Folgende Überlegungen sind Bestandteil einer gestaltungsorientierten Mediendidaktik (de Witt & Kerres, 2002):

  • Benennung der Bildungsproblems bzw. des Bildungsanliegens
  • Merkmale der Zielgruppe
  • Spezifikation von Lehrinhalten und-zielen
  • Didaktische Aufbereitung der Lernangebote
  • Spezifikation der Lernorganisation
  • Funktion der gewählten Medien und Hilfsmittel

Aktivierung und Motivation

Zu den grundlegenden Erkenntnissen der Lernpsychologie zählt, dass ein Lernerfolg ganz wesentlich davon abhängt, ob die Aktivierung bestimmter Lernprozesse gelingt.

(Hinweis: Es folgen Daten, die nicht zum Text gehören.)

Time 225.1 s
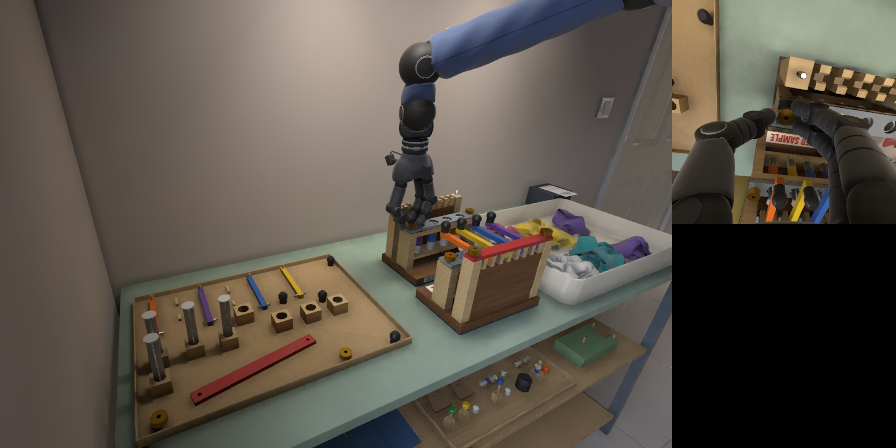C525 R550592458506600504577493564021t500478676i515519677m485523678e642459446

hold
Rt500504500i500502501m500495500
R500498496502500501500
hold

Das Augenmerk muss deshalb immer auch auf den Bedürfnissen und Motiven der Nutzenden liegen.

Damit Lernprozesse überhaupt stattfinden können, muss also ein bestimmtes Ausmaß an Motivation gegeben sein. Dieses Ausmaß kann sowohl durch den Lehrenden, als auch durch die (digitale) Lernumgebung beeinflusst werden.

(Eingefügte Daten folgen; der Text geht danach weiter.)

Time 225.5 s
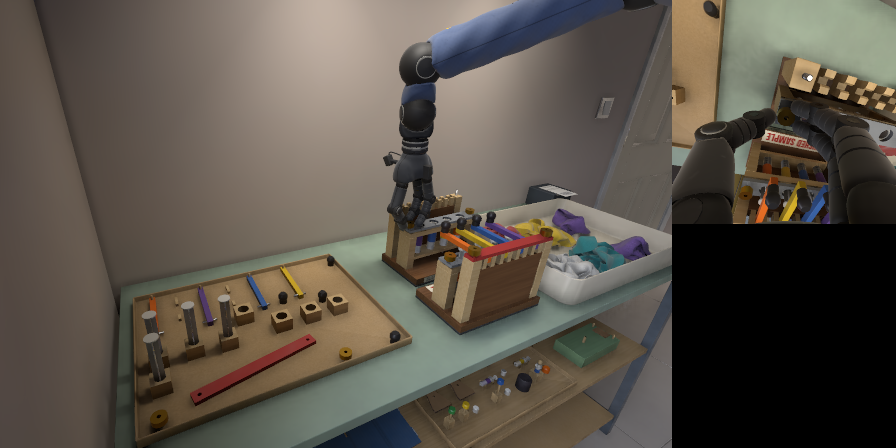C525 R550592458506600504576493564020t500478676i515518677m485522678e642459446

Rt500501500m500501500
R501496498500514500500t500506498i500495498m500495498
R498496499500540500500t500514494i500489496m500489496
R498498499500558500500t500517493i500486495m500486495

Was ist beim Lernen mit digitalen Medien generell motivierend? Wie sollen eLearning Angebote gestaltet sein, um eine hohe Motivation der Teilnehmenden zu erzielen?

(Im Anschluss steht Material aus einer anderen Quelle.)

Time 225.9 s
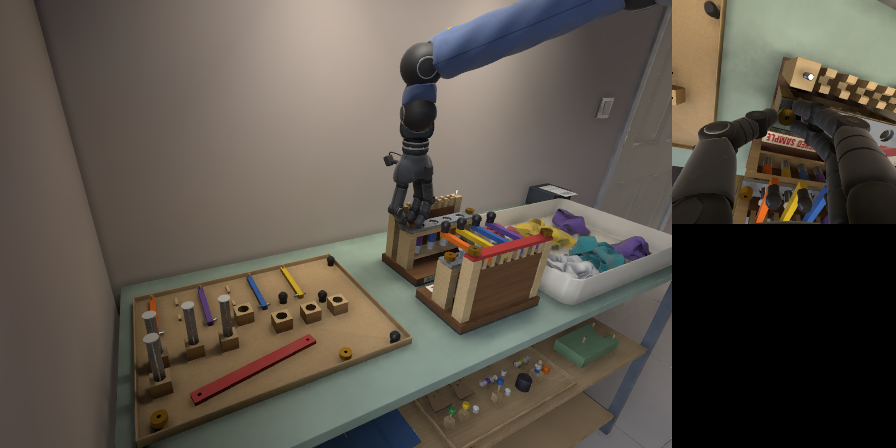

Die Beachtung der Grundfaktoren Interesse, Erwartung, Zufriedenheit und Relevanz des Gelernten ist ein wichtiger Schritt hin zu einer motivierenden technologiegestützten Lehrveranstaltung (John M. Keller, 1987).  Nicht nur hinsichtlich einer optimalen Lernwirksamkeit, sondern auch für die Anregung und Aufrechterhaltung der Motivation ist es zudem höchst relevant, dass digitale Lernumgebungen benutzerfreundlich sind und sich an die Lernenden anpassen bzw. an die Lernenden anpassbar sind. Als motivationsfördernd gelten zudem folgenden Elemente (Weinberger & Fischer, 2004):

  • Möglichkeiten der aktiven Teilnahme, Interaktions- und Kooperationsmöglichkeiten (z. B. durch Gruppenarbeit)
  • Spaß am Umgang mit möglichst abwechslungsreichem Lernmaterial
  • Wahlmöglichkeiten von Lernmethoden innerhalb des Lernsystems
  • Möglichkeiten zur sozialen Interaktion
  • positiv formuliertes Richtmaß für Lernerfolg, Herausforderung durch Lernstoff
  • Fehlertoleranz und Verzicht auf demotivierende Bestrafung
  • begleitende Rückmeldungen, Feedback, Lernerfolgskontrolle, Anerkennung des Lernfortschritts durch die Lehrenden (Vath, Hasselhorn, & Lüer, 2001).